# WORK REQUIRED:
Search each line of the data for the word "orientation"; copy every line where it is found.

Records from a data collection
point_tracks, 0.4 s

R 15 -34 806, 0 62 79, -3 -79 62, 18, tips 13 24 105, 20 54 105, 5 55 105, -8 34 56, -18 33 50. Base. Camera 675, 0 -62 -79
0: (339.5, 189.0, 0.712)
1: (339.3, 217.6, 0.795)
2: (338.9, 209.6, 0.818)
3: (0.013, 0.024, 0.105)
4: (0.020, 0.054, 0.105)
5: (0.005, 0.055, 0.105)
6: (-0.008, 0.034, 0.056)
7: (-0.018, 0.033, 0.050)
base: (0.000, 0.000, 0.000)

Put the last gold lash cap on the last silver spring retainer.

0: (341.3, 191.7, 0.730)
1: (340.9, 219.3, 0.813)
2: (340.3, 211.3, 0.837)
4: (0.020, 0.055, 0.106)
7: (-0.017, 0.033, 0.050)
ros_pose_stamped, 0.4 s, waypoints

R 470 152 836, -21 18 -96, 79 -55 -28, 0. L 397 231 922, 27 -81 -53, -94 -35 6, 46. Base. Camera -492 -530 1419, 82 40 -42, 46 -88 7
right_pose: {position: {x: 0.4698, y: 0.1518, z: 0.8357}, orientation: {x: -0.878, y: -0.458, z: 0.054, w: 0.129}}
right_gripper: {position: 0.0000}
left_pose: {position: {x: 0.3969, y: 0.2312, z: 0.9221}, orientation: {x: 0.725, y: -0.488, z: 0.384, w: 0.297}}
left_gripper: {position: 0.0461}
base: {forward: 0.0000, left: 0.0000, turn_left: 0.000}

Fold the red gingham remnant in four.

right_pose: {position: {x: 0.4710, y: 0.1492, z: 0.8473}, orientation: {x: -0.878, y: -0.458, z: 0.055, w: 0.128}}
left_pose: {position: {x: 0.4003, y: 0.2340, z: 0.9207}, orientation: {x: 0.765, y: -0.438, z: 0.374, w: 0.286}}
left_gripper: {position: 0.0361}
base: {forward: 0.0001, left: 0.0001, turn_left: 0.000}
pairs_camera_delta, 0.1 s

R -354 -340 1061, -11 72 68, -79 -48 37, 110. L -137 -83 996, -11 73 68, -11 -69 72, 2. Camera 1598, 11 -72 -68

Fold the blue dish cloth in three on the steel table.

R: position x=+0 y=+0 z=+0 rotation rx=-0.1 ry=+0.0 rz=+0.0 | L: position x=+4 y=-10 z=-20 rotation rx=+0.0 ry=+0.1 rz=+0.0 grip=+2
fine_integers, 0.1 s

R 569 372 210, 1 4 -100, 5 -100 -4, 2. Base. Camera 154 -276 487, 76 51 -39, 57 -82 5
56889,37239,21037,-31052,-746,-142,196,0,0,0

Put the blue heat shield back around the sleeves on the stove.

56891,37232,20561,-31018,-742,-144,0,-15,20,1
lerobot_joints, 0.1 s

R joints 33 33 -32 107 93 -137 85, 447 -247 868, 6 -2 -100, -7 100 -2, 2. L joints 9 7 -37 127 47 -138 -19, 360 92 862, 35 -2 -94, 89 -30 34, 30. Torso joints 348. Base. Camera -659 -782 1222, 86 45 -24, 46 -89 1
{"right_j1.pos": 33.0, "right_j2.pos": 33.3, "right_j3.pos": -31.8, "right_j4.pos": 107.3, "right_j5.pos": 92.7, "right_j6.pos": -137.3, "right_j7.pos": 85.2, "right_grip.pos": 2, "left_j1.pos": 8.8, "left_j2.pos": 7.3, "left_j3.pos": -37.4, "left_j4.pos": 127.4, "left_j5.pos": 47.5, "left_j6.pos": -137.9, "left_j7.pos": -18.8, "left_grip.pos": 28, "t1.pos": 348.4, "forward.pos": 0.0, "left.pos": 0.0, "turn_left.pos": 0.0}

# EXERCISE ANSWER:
right_pose: {position: {x: 0.4698, y: 0.1518, z: 0.8357}, orientation: {x: -0.878, y: -0.458, z: 0.054, w: 0.129}}
left_pose: {position: {x: 0.3969, y: 0.2312, z: 0.9221}, orientation: {x: 0.725, y: -0.488, z: 0.384, w: 0.297}}
right_pose: {position: {x: 0.4710, y: 0.1492, z: 0.8473}, orientation: {x: -0.878, y: -0.458, z: 0.055, w: 0.128}}
left_pose: {position: {x: 0.4003, y: 0.2340, z: 0.9207}, orientation: {x: 0.765, y: -0.438, z: 0.374, w: 0.286}}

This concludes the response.